- Associated Press - Thursday, June 2, 2011

NEW YORK (AP) - NBC News is hiring former National Public Radio chief Vivian Schiller, who left this year in the midst of a political controversy, to run its digital operation.

Schiller resigned under pressure as NPR president and CEO earlier this year after a conservative activist caught a former NPR fundraiser calling the tea party movement racist. NPR’s management was also criticized last year for how it handled commentator Juan Williams’ firing.

At NBC, Schiller will oversee the company’s websites and mobile phone venture. She is filling the newly created position of chief digital officer. Before joining NPR, Schiller was general manager of The New York Times website and helped run the Discovery Times channel.

NBC News President Steve Capus said Thursday that Schiller’s unpleasant ending at NPR had no effect on the consideration of her for the NBC job.

“The only aspect of the NPR experience that came into play is that, by all accounts, she took a radio network and turned it into a brilliant multi-platform organization, and she did the same thing with the newspaper website when she worked at The New York Times,” Capus said. “That’s why she got the digital job at NBC News.”
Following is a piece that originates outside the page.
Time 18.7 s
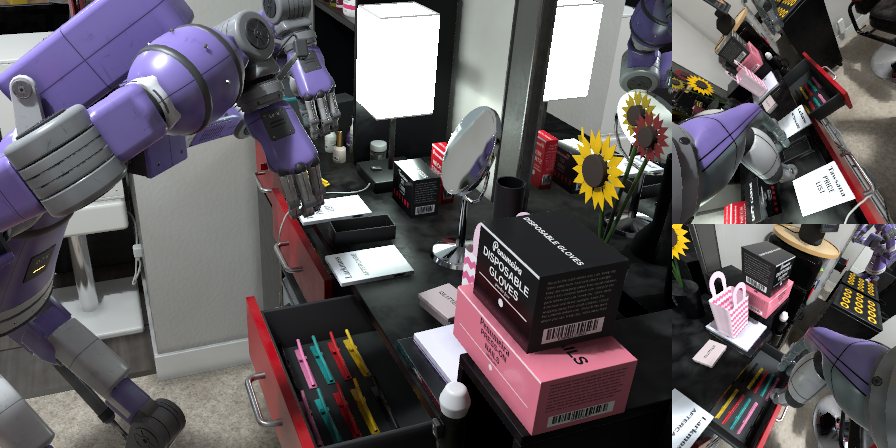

He raved about NPR’s tablet app and said Schiller was one of the top news executives working in the digital area.

Besides the general news site MSNBC.com, NBC News has new digital properties in EducationNation.com and theGrio.com, the latter a site devoted to news particularly affecting black Americans. NBC is also planning other targeted news sites, though Capus would not provide any details about them.

“We have a lot going on in the digital space and brilliant people running them,” he said. “I just needed an executive to pull it all together.”